Since your leaving I have been so disorganized. I cannot joke or find anything that is funny – I wonder if the old me will ever come back. I feel so vulnerable now – so ill-equipped to handle anything. Scary at 45. Maybe I, too, will grow up now. I do know that whatever I do – missing you – I will do it better. You left me so much.
I will work for you and all that you always believed I could do. I will do it more for you than I ever did for myself. You were my shining light really. It was not I. I needed you more than you needed me. How strange and horrible life is. So much comes into focus so late.
The lessons are too hard. For the few moments of beauty – of joy – of discovery – there is so much pain.
You don’t have to be frightened anymore, my darling Mama. Your rich, full heart has taken you to rest. I wish I could believe in a hereafter. It would be so comforting to know that you were able to see those you loved again – Grandma – Jack – Charlie – Bogie. And how rewarding it would be to think I would be with you again finally as I was at the beginning. Rest well, my love – you gave so much of yourself on this earth – and have left us all so enriched. If I can do half as well, what an accomplished life I will have led. Funny – I just thought – life is a four-letter word – death a five. It is just possible the latter is best?
That last obviously was written at low ebb. I never for one second have considered that that unknown other world could be better than this one. At any rate, it was the last time I addressed words on paper to my mother. I kept and I still keep a small picture of her near my bed so that when I turn to the left – reach for the phone, a cigarette, or just turn – I can see her face. If I am moved to say something to her, I can and do – and I feel better being able to see her as she was. Even sad, I feel better.

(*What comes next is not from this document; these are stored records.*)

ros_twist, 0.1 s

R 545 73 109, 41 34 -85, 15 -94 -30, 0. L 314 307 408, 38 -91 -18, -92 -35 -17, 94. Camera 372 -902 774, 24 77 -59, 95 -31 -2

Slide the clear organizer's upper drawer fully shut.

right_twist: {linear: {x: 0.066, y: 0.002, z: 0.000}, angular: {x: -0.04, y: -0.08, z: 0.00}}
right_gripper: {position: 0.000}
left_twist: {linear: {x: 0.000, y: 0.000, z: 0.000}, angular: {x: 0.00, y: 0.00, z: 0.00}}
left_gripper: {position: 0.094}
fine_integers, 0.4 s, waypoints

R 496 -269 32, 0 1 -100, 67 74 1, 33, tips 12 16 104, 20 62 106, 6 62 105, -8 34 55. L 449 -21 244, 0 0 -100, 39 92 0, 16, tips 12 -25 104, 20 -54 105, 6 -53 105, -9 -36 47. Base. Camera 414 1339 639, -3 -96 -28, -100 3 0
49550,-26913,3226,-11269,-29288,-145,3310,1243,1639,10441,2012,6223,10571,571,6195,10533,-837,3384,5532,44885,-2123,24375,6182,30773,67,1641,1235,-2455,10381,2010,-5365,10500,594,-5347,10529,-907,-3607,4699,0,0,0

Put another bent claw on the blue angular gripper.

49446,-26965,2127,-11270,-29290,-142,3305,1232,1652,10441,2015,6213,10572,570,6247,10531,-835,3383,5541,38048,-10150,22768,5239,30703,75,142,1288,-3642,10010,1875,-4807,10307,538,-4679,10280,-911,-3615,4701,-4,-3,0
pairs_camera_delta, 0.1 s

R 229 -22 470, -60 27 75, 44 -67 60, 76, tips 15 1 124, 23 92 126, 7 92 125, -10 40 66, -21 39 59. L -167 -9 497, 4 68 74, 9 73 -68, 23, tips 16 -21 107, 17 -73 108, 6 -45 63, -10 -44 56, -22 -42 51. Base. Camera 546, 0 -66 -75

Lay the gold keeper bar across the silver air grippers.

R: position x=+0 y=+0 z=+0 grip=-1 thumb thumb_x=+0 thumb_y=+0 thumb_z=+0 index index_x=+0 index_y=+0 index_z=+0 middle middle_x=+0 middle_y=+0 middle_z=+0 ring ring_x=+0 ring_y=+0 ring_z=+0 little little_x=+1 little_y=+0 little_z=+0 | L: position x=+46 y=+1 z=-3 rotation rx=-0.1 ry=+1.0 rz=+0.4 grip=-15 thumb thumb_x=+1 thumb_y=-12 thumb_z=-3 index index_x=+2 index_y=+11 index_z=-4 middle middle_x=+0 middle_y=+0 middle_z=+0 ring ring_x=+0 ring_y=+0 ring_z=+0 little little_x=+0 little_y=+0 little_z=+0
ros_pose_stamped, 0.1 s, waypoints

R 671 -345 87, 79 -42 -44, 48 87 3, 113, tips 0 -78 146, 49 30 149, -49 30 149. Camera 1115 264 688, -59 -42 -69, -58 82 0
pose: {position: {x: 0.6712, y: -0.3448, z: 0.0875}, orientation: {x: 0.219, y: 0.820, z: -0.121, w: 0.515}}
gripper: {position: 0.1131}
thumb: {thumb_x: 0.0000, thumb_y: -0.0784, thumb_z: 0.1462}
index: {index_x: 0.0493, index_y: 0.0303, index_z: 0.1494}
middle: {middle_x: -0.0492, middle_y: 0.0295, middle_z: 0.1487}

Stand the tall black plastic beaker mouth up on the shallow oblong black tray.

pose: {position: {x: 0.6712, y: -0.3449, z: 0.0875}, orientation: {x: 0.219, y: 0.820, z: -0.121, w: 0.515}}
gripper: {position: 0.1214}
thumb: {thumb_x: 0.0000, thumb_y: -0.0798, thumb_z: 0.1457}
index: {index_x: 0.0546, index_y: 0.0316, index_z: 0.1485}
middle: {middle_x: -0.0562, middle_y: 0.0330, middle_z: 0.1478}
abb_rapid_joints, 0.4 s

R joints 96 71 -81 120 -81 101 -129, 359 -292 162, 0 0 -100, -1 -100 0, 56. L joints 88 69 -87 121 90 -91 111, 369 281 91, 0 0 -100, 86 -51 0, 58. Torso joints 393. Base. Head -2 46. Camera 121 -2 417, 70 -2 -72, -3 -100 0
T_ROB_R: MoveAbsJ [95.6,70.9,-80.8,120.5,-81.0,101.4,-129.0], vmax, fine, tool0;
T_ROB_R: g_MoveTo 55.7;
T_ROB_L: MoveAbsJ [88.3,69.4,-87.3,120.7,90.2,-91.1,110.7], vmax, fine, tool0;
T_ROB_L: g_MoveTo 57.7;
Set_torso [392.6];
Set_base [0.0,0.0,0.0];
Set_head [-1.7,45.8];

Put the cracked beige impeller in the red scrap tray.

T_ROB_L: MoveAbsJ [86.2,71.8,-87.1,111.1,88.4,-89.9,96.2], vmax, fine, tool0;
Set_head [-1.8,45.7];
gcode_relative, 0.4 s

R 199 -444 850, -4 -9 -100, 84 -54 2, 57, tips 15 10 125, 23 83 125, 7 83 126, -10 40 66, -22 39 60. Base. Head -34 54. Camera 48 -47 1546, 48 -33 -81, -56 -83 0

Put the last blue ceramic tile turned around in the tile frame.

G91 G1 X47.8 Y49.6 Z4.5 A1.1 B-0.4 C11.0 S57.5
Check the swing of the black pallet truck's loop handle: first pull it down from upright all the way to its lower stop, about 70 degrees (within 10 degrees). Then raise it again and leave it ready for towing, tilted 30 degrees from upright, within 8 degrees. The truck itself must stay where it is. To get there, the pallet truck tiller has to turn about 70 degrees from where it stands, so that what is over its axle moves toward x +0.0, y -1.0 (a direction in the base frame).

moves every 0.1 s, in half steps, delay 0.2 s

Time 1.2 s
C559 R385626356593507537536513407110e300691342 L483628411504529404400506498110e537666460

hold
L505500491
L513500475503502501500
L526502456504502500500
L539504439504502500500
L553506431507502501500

There had been so many changes those first weeks. So much adjusting to do. Steve and Dale were indeed getting married, and on the eve of Steve’s wedding I was full of self-pity – as though everyone I loved were going away. I was alone in my bedroom. Leslie was with Tom. Before going to sleep, Sam, aged seven and a half, had told me that he’d be leaving soon. My first-born, over twenty years ago, really starting his own life now. I didn’t feel that much older, but I felt so alone. No Bogie to share it with, no Mama. Those pictures flashing before my eyes from every movie I’d ever seen – a child getting married, mother and father always in attendance. There’d be only me at the wedding. I felt full of questions – Will there ever be a shoulder to lean on? What will life hold from now on? Only work, friends, problems. Was Steve frightened? I idolized that boy – had him on a pedestal from his first breath. I knew what a truly good boy he was, with fine, old-fashioned instincts like his father’s. There was so much more of Bogie in him than he knew. I prayed he would find direction now – he’d had a long time of personal struggle for one so young.